Meteorites
While the objection may be made that this page does not contain my own photographs of celestial objects (but wait until you get to the end!), I thought I would include a section on the solar system's smallest objects just to complete the story.
What are they?
Most people who take an interest in the night sky have probably seen the sudden, rapidly-moving, streaks of light known as meteors - not to be confused with the much slower-moving Iridium Flares which I have documented on another page! Meteors are small particles of rock (some no bigger than a grain of sand) burning up in the Earth's atmosphere, producing a brief flash of light as they are destroyed. Larger rocks can make it through the atmosphere without being entirely consumed and then land on the Earth's surface: these are known as meteorites. Their size can range from small pebbles to the massive objects which created the Barringer Crater in Arizona or caused the extinction of the dinosaurs in the so-called K-T Event. Fortunately, those at the higher end of the range are exceedingly rare!
Where do they come from?
The material that impacts the atmosphere to cause meteors has two main sources - cometary debris and the solar system more generally. Comets throw off large amounts of dust and ice as they warm up when near to the Sun, and this dust (which is what causes the comet's visible tail) tends to accumulate along the comet's orbital path. If the Earth should intercept this dust trail some of the particles will impact the atmosphere, causing meteors. Because the dust trail is relatively thin, the Earth will pass through it quite quickly and so all the meteor strikes will happen over a short period of time - this is the reason for the regular "meteor showers" such as the Perseids and the Geminids. It is even possible to predict how intense a particular shower will be, as we know the orbits of the dust trails and thus which of them the Earth will pass through on any particular occasion. However, cometary debris tends to be made up of small particles only, and so will not result in meteorites. These are produced by the second source of material - the rest of the solar system.
Why is there meteorite material in the solar system?
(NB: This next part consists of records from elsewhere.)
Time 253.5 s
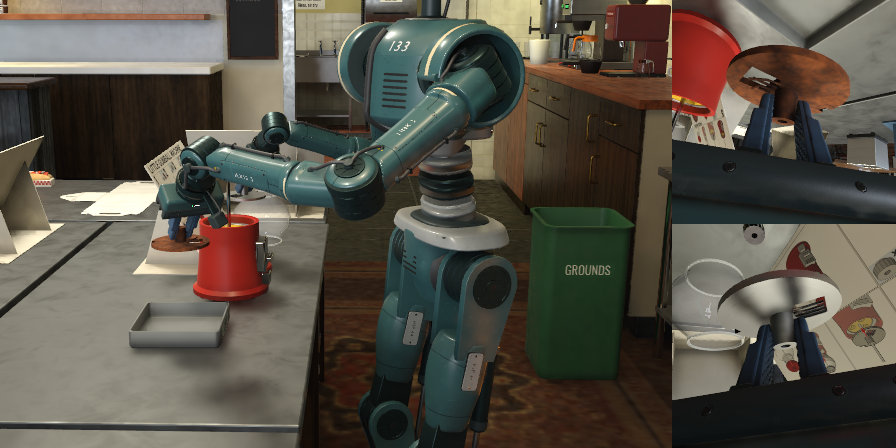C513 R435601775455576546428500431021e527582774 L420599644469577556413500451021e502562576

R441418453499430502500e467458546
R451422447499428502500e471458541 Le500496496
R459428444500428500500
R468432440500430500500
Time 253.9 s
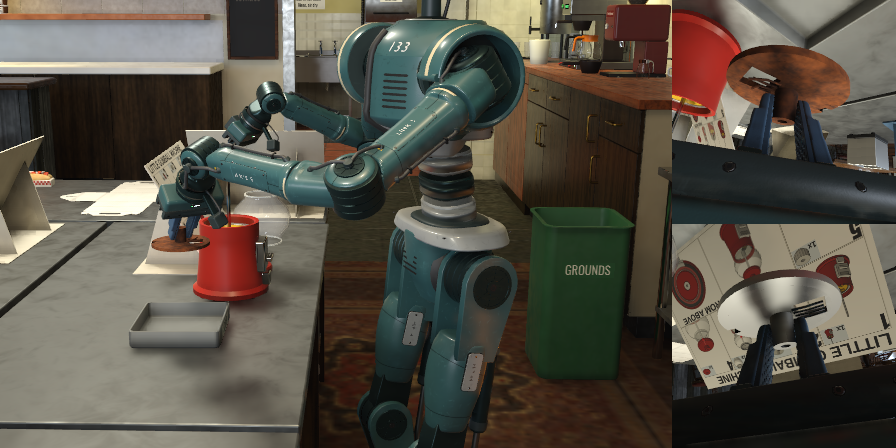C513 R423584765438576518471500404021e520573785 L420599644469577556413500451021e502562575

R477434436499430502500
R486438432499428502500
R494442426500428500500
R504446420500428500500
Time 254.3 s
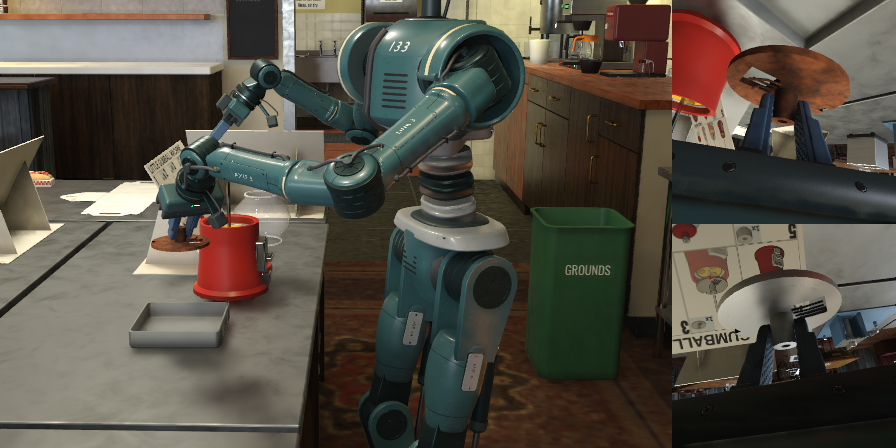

The solar system bodies were formed by the gradual accretion of material from a rotating disc of dust, gas and ice attracted to the Sun in the very early stages of its life. This process initially produced rocky bodies immersed in a "soup" of ices and gases, but most of the lighter components were then blown outwards when the Sun suddenly became much brighter as it passed through one of its developmental phases. The net result was a number of small rocky bodies near to the Sun and larger mainly gaseous bodies further out, where the lower temperatures meant they could hold on to the gases removed from the inner solar system.
Not all the material present in the initial rotating disc finally gathered into larger bodies though, either because of the disruptive effect of gravitational interaction with nearby bodies (particularly the giant planet Jupiter) or because proto-planets which formed close to each other collided and destroyed each other again - this is how the Moon is thought to have been formed, for example. The result of all these processes was that a fair amount of debris ended up orbiting between the major planets. Much of this was then swept up by the planets or deflected into stable orbits, giving the situation we have today - a set of planets orbiting in basically "empty space" plus well-defined bands of very small rocky bodies, of which the best known is the asteroid belt, together with a large amount of dust and very small grains distributed throughout the system. This dust can in fact still be seen - the effect known as the Zodiacal Light (a faint band of light stretching up from the horizon after dusk or before dawn) is caused by sunlight scattering off these particles.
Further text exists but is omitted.